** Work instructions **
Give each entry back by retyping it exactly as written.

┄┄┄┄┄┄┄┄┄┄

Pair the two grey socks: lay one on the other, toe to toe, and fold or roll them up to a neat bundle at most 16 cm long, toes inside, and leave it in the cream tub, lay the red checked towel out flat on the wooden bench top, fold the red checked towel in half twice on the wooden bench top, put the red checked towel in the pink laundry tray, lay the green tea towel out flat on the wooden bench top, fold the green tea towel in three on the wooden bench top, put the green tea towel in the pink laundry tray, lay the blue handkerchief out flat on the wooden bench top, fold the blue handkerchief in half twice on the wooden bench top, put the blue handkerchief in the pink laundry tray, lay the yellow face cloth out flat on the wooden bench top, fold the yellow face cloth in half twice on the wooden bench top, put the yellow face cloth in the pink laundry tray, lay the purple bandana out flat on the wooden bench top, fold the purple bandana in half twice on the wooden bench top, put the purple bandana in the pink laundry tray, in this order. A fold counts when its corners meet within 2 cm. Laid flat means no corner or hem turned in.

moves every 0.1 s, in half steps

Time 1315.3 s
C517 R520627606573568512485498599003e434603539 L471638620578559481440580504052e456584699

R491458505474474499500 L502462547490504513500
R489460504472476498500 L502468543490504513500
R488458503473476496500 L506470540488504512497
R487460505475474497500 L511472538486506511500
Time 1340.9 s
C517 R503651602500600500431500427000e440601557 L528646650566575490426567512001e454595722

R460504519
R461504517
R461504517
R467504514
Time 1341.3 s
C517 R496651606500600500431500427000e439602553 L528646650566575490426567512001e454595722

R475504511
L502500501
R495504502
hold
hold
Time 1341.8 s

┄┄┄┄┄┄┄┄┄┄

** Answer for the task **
Pair the two grey socks: lay one on the other, toe to toe, and fold or roll them up to a neat bundle at most 16 cm long, toes inside, and leave it in the cream tub, lay the red checked towel out flat on the wooden bench top, fold the red checked towel in half twice on the wooden bench top, put the red checked towel in the pink laundry tray, lay the green tea towel out flat on the wooden bench top, fold the green tea towel in three on the wooden bench top, put the green tea towel in the pink laundry tray, lay the blue handkerchief out flat on the wooden bench top, fold the blue handkerchief in half twice on the wooden bench top, put the blue handkerchief in the pink laundry tray, lay the yellow face cloth out flat on the wooden bench top, fold the yellow face cloth in half twice on the wooden bench top, put the yellow face cloth in the pink laundry tray, lay the purple bandana out flat on the wooden bench top, fold the purple bandana in half twice on the wooden bench top, put the purple bandana in the pink laundry tray, in this order. A fold counts when its corners meet within 2 cm. Laid flat means no corner or hem turned in.

moves every 0.1 s, in half steps

Time 1315.3 s
C517 R520627606573568512485498599003e434603539 L471638620578559481440580504052e456584699

R491458505474474499500 L502462547490504513500
R489460504472476498500 L502468543490504513500
R488458503473476496500 L506470540488504512497
R487460505475474497500 L511472538486506511500
Time 1340.9 s
C517 R503651602500600500431500427000e440601557 L528646650566575490426567512001e454595722

R460504519
R461504517
R461504517
R467504514
Time 1341.3 s
C517 R496651606500600500431500427000e439602553 L528646650566575490426567512001e454595722

R475504511
L502500501
R495504502
hold
hold
Time 1341.8 s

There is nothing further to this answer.